Summary/Accomplishments (Outputs/Outcomes):
A series of tethered amine columns was prepared by the solid phase synthesis methods developed at IntelliMet. The tethered amine columns were synthesized because amine-based solid sorbents are well known to bind CO2 in proportion to the quantity of amines in the sorbent structure or volume. In this project, the quantity of amine groups in the columns was measured by titration of the columns with metal ion probes that were detectable in real time by optical absorbance.
The metal binding capacity of the various columns varied from 3 to 18 grams copper per liter of sorbent. By knowing the ratio of amine nitrogen atoms to bound copper, the concentrations of amino groups in the columns are determined. IntelliMet found that the quantity of amines varied with the composition of the interstitial “spiderweb” copolymers, the nature of the amine immobilized, and the methods of synthesis of the composites. The amine concentrations in the CO2 columns therefore ranged from 0.1-0.6 moles of amine per liter of sorbent column volume.

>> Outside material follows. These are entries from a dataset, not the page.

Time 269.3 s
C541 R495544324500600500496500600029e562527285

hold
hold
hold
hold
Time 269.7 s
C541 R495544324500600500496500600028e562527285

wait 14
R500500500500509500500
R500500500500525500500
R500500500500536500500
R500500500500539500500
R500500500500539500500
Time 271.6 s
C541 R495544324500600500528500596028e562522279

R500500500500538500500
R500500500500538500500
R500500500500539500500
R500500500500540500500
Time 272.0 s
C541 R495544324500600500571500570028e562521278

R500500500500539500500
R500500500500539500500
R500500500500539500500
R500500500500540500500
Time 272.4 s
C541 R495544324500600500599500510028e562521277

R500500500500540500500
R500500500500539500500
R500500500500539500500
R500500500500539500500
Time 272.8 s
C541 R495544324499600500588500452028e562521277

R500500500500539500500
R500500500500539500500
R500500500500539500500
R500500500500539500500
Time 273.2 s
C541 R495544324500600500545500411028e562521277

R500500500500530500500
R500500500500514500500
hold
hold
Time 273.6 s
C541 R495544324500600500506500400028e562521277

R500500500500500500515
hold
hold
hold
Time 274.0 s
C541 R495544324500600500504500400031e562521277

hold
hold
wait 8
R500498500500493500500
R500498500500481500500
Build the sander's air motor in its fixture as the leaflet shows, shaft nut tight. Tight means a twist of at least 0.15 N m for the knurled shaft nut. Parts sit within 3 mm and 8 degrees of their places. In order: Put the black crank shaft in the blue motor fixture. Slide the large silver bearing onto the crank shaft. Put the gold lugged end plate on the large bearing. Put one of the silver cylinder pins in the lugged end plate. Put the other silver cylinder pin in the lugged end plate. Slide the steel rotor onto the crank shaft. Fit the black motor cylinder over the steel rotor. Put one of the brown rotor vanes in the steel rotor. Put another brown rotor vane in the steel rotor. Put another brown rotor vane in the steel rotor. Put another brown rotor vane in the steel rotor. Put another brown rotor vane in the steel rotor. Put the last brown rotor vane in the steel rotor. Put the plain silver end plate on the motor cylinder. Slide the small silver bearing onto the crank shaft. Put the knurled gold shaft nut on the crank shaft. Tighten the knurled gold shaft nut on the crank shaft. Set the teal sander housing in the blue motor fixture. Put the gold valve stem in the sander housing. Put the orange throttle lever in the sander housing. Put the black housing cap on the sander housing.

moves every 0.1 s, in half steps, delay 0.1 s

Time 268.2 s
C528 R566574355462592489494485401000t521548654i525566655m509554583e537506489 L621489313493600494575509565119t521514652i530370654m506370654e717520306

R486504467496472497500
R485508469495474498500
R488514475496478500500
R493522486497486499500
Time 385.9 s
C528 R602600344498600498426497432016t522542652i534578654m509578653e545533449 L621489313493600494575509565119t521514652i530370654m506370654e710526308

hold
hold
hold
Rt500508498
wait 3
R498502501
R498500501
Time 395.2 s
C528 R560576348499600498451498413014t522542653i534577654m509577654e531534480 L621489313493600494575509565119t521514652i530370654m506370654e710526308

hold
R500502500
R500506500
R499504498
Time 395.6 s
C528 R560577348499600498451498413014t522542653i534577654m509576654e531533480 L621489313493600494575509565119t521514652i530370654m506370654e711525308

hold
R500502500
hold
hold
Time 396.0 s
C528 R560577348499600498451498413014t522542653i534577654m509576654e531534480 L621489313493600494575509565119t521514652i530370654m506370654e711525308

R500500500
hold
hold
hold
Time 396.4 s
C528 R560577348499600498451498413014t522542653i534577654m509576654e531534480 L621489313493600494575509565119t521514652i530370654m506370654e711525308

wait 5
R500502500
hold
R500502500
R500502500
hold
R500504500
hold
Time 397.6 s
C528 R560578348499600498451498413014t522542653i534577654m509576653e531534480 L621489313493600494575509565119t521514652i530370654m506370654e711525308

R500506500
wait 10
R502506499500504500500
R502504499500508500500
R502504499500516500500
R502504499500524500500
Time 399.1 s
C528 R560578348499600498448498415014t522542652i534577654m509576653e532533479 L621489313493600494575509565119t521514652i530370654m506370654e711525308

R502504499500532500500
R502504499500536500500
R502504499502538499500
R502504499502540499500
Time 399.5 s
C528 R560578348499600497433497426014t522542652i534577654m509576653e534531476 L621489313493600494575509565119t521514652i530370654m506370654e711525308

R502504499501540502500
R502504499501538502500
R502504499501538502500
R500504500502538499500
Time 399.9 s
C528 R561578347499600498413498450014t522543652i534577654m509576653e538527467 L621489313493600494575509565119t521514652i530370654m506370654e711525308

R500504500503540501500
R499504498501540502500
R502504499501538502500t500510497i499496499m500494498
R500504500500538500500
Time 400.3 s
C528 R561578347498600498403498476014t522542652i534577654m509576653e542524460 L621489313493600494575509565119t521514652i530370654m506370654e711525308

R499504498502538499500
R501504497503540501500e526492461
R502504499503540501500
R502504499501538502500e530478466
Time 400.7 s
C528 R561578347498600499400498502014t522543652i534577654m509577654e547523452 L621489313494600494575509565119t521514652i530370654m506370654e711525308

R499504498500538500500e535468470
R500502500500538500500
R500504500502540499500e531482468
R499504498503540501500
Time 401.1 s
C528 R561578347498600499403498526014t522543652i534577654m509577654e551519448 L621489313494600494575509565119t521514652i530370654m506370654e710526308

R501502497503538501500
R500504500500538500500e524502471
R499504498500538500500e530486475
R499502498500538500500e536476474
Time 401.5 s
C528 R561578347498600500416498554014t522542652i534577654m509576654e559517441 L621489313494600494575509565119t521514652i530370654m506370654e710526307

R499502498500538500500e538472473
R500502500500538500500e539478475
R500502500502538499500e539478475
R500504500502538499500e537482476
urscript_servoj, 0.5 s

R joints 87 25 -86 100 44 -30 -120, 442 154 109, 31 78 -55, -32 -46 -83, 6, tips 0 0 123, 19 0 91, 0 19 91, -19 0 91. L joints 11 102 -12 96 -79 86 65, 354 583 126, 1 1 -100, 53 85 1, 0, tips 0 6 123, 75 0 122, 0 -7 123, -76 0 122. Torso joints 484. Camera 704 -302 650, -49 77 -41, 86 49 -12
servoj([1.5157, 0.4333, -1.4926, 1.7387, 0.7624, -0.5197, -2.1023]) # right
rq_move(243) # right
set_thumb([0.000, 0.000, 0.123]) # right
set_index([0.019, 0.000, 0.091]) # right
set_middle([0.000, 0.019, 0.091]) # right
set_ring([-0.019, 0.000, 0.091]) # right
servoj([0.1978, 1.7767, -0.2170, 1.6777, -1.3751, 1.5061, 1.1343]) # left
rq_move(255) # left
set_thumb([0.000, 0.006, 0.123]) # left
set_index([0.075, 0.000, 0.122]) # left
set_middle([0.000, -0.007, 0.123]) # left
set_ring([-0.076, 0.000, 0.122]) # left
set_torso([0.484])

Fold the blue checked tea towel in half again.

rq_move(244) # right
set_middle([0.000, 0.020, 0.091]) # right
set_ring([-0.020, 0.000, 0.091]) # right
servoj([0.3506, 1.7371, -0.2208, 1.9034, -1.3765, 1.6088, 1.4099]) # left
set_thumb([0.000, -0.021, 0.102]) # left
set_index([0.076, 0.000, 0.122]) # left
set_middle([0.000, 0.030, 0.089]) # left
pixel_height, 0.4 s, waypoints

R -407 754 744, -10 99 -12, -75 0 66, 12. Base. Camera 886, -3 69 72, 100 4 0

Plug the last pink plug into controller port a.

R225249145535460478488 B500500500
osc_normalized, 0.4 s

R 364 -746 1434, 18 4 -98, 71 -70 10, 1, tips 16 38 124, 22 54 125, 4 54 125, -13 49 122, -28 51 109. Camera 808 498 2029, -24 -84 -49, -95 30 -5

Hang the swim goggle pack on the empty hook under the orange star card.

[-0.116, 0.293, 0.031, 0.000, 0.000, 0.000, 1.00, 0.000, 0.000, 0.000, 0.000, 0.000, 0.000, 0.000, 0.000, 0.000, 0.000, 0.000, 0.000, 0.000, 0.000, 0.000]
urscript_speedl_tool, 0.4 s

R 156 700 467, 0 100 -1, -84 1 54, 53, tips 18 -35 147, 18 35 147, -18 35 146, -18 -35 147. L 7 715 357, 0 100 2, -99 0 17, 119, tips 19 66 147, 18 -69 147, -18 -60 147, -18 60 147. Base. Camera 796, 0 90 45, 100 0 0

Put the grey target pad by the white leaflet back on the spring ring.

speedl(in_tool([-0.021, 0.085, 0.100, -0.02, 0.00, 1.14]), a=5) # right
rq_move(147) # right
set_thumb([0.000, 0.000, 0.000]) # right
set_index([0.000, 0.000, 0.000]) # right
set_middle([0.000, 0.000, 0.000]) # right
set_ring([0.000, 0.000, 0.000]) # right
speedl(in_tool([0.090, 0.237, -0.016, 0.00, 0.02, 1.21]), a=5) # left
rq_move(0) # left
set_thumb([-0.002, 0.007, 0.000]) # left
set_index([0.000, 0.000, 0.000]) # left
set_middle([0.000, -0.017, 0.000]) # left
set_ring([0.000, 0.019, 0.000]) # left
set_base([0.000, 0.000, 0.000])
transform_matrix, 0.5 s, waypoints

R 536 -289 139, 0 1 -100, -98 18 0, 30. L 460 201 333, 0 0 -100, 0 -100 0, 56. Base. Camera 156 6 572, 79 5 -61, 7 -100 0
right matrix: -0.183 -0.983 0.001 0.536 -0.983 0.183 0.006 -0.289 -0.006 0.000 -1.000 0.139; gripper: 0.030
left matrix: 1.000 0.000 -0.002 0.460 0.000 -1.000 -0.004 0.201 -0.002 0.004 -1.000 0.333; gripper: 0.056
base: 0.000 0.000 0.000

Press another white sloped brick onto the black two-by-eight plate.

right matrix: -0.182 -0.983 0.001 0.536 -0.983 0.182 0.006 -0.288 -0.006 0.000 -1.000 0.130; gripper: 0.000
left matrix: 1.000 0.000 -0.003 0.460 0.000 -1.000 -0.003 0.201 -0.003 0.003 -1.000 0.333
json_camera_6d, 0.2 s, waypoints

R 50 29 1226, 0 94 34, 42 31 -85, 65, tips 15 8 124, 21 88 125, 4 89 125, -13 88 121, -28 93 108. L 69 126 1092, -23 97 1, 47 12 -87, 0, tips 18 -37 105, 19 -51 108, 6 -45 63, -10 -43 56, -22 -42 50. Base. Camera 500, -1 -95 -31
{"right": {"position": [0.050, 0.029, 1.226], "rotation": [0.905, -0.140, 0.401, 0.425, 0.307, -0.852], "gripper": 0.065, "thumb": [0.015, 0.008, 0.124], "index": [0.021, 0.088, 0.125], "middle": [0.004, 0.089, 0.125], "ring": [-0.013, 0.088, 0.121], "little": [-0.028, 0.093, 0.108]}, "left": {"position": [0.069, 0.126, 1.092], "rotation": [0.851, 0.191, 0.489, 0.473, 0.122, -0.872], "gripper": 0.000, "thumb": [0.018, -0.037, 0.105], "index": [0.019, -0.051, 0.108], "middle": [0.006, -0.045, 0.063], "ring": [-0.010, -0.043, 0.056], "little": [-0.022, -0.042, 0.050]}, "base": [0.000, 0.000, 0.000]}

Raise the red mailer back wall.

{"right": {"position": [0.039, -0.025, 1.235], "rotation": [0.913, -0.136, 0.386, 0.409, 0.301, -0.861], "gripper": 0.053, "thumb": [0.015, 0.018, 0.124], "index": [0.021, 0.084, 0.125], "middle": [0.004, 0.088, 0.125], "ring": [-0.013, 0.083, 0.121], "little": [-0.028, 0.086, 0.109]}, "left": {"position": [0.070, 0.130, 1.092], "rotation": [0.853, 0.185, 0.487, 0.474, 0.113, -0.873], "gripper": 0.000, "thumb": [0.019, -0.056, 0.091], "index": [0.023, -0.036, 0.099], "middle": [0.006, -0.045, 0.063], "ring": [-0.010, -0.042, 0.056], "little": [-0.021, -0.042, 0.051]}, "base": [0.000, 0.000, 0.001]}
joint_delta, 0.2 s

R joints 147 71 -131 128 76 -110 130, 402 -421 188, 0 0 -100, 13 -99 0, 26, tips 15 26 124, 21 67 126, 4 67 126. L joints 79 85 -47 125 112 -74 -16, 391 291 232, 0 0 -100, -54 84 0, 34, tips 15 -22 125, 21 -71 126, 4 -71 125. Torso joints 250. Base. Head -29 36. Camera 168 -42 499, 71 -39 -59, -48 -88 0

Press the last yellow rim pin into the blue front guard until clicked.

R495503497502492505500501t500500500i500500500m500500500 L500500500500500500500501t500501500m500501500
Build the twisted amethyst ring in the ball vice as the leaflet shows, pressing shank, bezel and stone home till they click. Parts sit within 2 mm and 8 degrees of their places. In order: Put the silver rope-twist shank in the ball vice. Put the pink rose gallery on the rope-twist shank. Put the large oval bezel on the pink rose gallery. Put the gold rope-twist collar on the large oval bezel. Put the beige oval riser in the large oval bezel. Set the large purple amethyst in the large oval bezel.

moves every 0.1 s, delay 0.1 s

The CO2 capture capacity of the columns is directly proportional to the quantity of tethered amine groups and, to some extent, the structure of the immobilized amine. The tethered amine sorbent columns produced in this project therefore had sufficient molar quantities of amine functional groups tethered in the columns’ void volumes to perform carbon dioxide capture experiments.
The experiments to measure carbon dioxide capture kinetics showed rapid uptake of carbon dioxide at flow rates exceeding ten column volumes per minute. The tethered amine columns were recycled several times with no evidence of loss of capacity.
Conclusions:
The sorbent columns with amines tethered in the gas phase were synthesized to prepare carbon dioxide-capturing beds with rapid rates of CO2 adsorption and desorption. The capacities of the beds were measured by titration with metal ion probes and found to be sufficient for measurement of CO2 binding. The carbon dioxide binding was rapid and quantitative at high flow rates.
Commercialization:
IntelliMet’s products are a new class of ion exchange and metal-chelating columns that selectively capture metal ions in solutions in the mining industry. The rapid metal capture kinetics and the metal selectivity of the Company’s products enable the extraction and separation of metals from solution with clean and controlled processes. The efficiency of the columns enables the installation of non-polluting processes in an industry that has been burdened by a legacy of environmental matters. IntelliMet’s business objective is to provide metal capture and separation units to the metal mining industry.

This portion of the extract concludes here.